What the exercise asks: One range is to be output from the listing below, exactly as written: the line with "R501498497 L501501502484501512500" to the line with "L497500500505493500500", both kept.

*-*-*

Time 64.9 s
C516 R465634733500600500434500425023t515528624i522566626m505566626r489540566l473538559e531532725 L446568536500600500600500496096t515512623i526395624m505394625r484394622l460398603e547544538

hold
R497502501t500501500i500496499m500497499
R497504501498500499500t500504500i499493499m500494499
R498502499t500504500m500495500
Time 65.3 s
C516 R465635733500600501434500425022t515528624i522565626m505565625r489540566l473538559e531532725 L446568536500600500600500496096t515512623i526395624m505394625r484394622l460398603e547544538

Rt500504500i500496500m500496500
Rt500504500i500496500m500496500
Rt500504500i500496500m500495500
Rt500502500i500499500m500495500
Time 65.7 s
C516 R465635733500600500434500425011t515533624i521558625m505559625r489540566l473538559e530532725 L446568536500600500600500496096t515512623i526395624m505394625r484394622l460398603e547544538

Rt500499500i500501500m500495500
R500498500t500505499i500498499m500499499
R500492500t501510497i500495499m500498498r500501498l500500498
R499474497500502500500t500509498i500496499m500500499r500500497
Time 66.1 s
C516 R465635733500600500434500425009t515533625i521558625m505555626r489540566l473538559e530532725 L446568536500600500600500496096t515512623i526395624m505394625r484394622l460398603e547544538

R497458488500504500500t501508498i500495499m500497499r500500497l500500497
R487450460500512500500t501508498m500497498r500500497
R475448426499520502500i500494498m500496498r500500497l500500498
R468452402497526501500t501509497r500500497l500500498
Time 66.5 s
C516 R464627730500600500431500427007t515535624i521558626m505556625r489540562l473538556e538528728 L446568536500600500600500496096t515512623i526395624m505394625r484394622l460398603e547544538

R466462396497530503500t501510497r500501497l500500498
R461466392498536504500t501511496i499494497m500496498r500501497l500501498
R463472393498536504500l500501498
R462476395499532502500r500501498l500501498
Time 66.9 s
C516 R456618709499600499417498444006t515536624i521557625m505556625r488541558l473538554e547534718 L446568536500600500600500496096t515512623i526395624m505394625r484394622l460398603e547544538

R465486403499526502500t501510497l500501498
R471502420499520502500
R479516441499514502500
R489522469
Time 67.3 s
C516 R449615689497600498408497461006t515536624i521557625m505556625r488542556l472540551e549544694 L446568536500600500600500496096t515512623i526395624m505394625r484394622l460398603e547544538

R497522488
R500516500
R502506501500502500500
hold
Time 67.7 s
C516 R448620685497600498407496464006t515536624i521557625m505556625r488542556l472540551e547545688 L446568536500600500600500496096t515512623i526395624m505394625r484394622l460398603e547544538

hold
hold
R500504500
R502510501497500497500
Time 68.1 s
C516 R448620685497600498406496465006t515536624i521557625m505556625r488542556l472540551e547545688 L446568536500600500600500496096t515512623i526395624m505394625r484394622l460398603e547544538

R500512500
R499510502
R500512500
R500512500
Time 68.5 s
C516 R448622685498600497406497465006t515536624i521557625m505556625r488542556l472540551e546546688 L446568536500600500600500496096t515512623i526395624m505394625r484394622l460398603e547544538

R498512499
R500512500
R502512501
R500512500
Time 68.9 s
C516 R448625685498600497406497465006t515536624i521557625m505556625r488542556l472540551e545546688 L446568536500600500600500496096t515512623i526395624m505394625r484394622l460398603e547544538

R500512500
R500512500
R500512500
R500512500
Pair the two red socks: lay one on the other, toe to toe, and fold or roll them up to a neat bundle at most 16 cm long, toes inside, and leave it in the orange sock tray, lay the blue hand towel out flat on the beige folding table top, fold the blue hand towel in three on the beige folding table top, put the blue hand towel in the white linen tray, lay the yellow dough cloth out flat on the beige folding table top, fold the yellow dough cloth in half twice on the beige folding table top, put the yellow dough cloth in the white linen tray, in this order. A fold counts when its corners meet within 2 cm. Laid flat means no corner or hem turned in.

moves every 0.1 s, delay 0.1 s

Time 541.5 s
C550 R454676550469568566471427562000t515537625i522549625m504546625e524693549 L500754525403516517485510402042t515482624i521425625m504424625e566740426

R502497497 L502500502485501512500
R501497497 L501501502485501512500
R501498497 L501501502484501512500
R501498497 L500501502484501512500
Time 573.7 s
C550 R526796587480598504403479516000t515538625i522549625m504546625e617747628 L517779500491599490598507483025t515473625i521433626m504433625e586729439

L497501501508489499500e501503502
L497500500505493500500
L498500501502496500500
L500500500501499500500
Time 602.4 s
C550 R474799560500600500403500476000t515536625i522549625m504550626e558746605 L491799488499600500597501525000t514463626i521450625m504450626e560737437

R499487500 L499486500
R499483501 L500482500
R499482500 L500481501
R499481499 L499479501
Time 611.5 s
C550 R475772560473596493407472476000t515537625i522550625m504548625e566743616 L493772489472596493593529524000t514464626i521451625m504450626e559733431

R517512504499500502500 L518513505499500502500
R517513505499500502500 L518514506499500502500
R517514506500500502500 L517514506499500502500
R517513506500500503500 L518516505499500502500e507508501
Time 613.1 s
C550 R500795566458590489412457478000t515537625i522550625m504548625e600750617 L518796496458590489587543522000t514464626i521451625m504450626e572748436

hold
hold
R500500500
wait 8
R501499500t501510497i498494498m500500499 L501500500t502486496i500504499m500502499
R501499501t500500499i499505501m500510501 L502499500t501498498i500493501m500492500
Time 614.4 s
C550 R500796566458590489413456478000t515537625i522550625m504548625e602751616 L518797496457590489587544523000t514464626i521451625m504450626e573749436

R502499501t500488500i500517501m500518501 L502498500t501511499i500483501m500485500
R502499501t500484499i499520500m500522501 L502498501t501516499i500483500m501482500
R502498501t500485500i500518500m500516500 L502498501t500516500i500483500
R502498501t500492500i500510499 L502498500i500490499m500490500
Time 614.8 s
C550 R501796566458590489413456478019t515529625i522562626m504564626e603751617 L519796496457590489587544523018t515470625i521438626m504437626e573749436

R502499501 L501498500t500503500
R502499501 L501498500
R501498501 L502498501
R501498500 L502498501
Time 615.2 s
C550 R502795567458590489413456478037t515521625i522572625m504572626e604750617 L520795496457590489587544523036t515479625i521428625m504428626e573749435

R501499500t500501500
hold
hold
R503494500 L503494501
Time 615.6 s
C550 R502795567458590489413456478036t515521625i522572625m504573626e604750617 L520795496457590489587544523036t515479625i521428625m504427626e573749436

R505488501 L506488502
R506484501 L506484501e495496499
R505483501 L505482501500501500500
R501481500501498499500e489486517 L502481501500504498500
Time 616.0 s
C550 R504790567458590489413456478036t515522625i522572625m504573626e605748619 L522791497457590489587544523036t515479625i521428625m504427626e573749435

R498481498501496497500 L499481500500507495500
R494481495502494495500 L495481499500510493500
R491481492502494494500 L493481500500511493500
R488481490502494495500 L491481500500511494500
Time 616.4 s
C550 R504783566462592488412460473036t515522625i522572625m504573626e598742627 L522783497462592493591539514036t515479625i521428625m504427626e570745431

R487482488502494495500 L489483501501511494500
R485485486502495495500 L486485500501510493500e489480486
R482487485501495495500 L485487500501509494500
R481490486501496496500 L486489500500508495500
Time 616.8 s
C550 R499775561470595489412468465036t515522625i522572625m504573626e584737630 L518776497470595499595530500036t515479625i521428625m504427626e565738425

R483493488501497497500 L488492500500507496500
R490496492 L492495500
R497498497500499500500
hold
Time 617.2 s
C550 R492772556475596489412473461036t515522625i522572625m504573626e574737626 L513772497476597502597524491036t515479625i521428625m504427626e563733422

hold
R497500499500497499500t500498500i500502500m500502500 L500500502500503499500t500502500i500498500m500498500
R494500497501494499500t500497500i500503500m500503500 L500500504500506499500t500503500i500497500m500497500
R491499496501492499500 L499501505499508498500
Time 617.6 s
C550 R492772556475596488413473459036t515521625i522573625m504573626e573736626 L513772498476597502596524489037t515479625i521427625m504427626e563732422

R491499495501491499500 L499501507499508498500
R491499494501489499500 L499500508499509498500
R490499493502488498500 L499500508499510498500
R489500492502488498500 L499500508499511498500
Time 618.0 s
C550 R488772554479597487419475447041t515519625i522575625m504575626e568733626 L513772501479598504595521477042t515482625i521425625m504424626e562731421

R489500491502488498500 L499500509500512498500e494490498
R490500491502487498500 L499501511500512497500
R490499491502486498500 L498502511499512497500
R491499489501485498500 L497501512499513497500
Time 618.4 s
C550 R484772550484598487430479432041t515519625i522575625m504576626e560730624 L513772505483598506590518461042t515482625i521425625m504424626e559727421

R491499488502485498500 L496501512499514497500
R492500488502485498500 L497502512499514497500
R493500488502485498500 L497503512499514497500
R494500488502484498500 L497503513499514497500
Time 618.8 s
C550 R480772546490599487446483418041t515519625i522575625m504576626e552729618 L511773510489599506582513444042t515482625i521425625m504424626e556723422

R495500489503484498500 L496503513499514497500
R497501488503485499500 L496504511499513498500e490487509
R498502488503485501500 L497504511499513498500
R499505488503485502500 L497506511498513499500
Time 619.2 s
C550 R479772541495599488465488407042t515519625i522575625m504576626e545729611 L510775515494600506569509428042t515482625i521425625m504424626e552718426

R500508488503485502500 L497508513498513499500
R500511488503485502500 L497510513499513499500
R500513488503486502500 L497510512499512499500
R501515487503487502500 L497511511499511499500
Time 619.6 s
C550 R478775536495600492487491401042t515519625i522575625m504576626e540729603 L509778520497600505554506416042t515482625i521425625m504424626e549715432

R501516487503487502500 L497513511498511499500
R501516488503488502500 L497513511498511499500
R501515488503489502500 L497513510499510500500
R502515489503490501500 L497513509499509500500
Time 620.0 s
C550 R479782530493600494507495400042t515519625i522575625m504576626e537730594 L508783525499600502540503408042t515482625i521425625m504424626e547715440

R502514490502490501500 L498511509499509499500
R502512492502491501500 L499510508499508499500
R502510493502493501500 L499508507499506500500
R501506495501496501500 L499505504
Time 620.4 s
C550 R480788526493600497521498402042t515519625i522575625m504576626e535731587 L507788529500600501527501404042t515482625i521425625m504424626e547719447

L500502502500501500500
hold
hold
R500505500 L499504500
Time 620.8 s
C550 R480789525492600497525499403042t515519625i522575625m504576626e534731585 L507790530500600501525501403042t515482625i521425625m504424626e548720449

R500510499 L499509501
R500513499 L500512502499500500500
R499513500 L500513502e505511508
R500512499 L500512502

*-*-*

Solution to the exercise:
R501498497 L501501502484501512500
R501498497 L500501502484501512500
Time 573.7 s
C550 R526796587480598504403479516000t515538625i522549625m504546625e617747628 L517779500491599490598507483025t515473625i521433626m504433625e586729439

L497501501508489499500e501503502
L497500500505493500500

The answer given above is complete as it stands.